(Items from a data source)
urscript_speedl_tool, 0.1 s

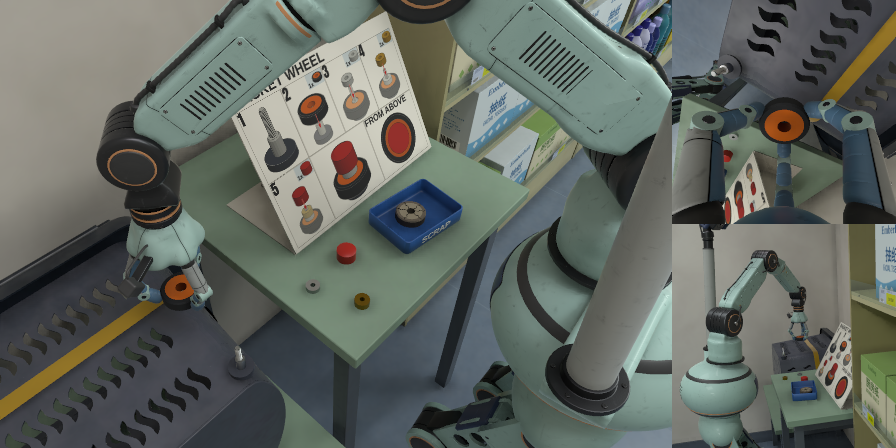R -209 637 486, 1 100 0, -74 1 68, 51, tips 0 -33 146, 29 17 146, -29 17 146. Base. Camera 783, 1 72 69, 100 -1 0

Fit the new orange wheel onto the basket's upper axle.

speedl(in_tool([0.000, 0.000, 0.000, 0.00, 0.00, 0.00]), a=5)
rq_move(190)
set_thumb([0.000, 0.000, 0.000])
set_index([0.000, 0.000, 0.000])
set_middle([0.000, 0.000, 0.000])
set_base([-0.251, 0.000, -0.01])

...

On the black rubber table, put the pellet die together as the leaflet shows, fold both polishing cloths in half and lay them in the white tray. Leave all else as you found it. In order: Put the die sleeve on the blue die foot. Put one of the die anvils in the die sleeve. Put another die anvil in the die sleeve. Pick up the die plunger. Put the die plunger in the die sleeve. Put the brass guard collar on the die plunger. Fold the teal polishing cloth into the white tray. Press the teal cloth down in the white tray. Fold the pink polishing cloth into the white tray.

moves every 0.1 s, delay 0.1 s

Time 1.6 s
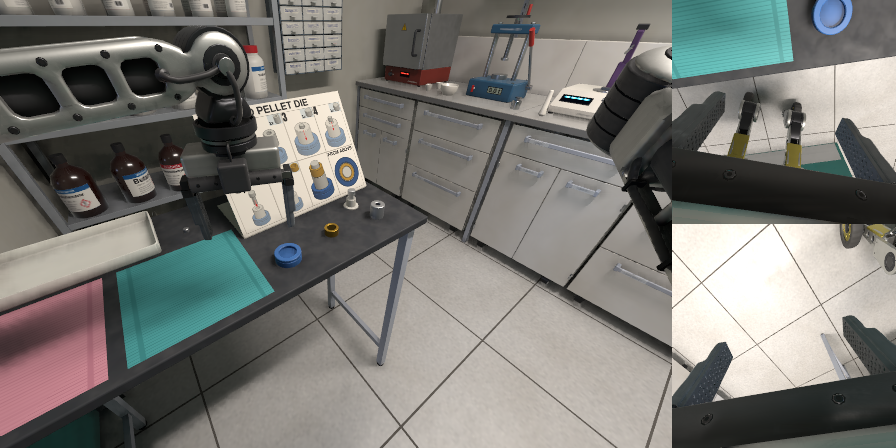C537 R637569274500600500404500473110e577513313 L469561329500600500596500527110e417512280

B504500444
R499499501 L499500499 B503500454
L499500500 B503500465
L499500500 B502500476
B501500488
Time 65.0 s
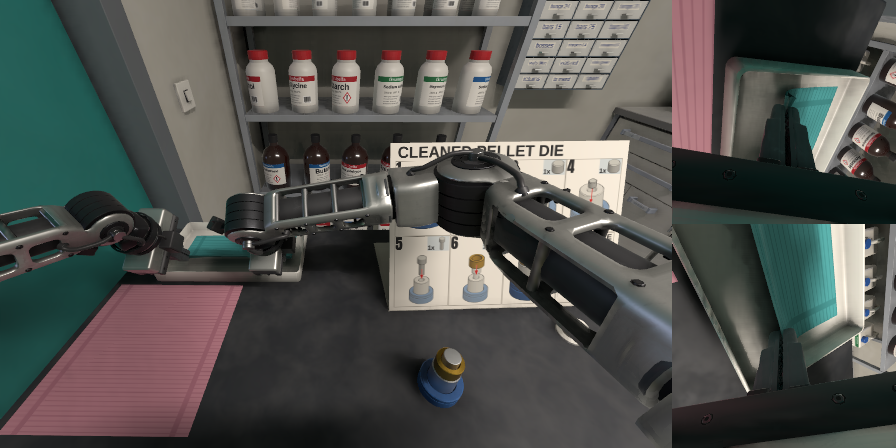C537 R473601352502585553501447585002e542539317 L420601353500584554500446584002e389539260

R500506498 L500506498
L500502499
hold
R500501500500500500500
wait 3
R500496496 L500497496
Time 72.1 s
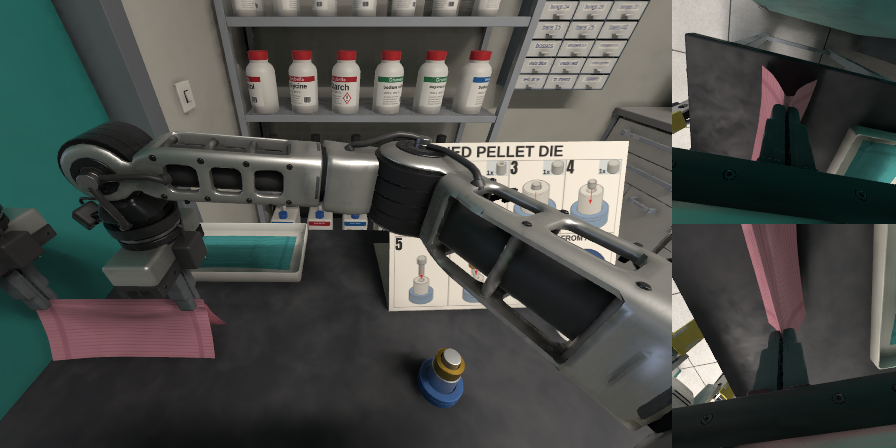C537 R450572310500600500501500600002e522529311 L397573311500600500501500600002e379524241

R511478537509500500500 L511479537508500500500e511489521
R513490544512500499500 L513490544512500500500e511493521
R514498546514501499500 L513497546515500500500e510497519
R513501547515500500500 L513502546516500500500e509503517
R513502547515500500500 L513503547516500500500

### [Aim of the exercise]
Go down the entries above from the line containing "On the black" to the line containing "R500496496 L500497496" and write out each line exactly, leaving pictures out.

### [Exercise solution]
On the black rubber table, put the pellet die together as the leaflet shows, fold both polishing cloths in half and lay them in the white tray. Leave all else as you found it. In order: Put the die sleeve on the blue die foot. Put one of the die anvils in the die sleeve. Put another die anvil in the die sleeve. Pick up the die plunger. Put the die plunger in the die sleeve. Put the brass guard collar on the die plunger. Fold the teal polishing cloth into the white tray. Press the teal cloth down in the white tray. Fold the pink polishing cloth into the white tray.

moves every 0.1 s, delay 0.1 s

Time 1.6 s
C537 R637569274500600500404500473110e577513313 L469561329500600500596500527110e417512280

B504500444
R499499501 L499500499 B503500454
L499500500 B503500465
L499500500 B502500476
B501500488
Time 65.0 s
C537 R473601352502585553501447585002e542539317 L420601353500584554500446584002e389539260

R500506498 L500506498
L500502499
hold
R500501500500500500500
wait 3
R500496496 L500497496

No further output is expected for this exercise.